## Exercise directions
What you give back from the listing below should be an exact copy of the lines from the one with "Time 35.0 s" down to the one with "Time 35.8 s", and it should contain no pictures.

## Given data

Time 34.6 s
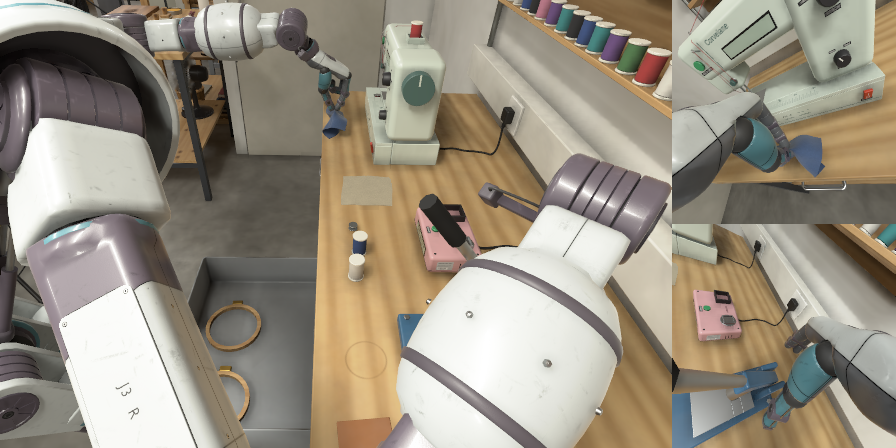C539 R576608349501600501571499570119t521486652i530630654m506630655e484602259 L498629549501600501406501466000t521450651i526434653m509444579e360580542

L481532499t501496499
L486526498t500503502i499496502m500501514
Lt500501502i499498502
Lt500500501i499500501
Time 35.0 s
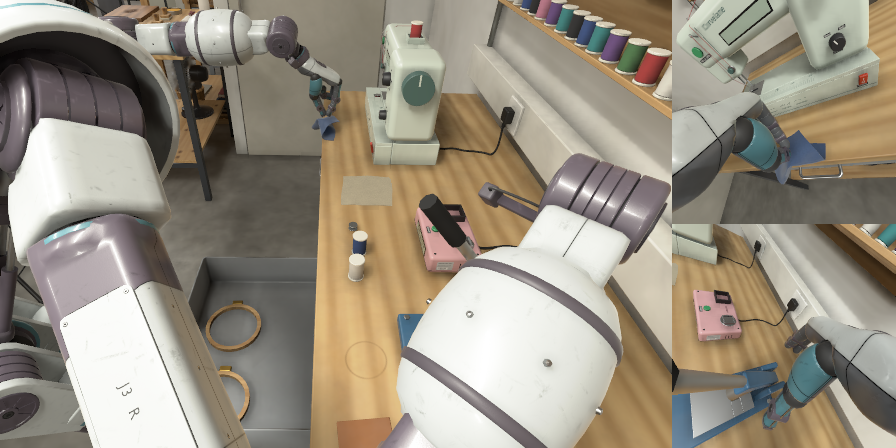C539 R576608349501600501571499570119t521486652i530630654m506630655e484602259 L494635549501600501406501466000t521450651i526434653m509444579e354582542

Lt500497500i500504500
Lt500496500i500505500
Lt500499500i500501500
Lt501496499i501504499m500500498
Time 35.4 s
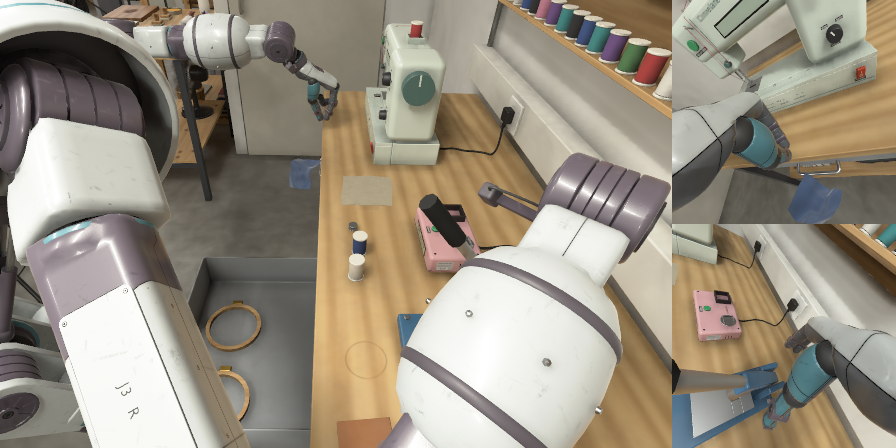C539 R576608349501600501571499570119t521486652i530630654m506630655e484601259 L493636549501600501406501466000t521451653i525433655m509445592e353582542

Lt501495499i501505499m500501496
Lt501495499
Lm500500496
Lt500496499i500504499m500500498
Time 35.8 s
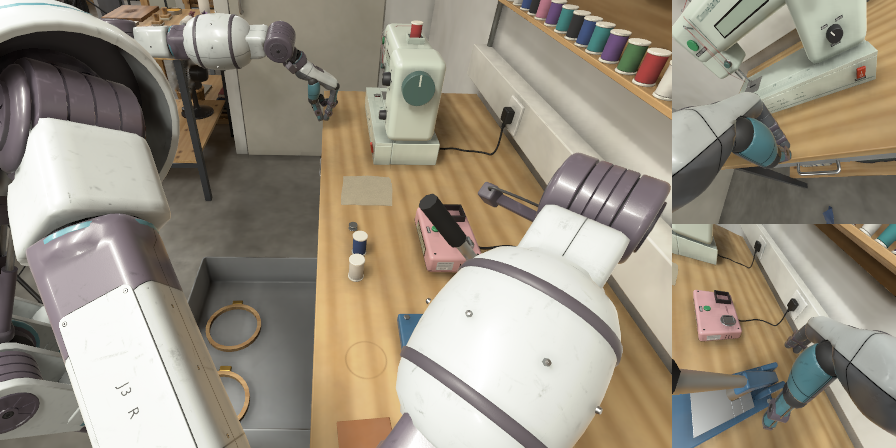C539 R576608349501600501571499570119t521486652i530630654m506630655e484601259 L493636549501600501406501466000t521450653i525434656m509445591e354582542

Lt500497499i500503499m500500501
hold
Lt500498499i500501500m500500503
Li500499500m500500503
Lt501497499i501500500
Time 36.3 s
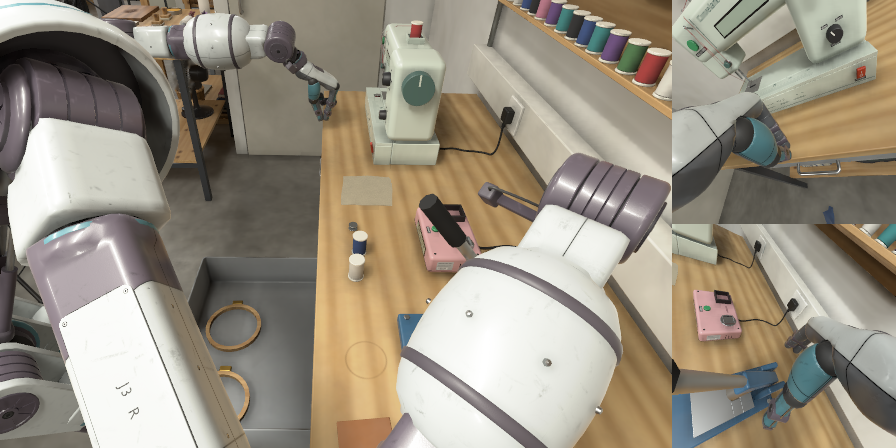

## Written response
Time 35.0 s
C539 R576608349501600501571499570119t521486652i530630654m506630655e484602259 L494635549501600501406501466000t521450651i526434653m509444579e354582542

Lt500497500i500504500
Lt500496500i500505500
Lt500499500i500501500
Lt501496499i501504499m500500498
Time 35.4 s
C539 R576608349501600501571499570119t521486652i530630654m506630655e484601259 L493636549501600501406501466000t521451653i525433655m509445592e353582542

Lt501495499i501505499m500501496
Lt501495499
Lm500500496
Lt500496499i500504499m500500498
Time 35.8 s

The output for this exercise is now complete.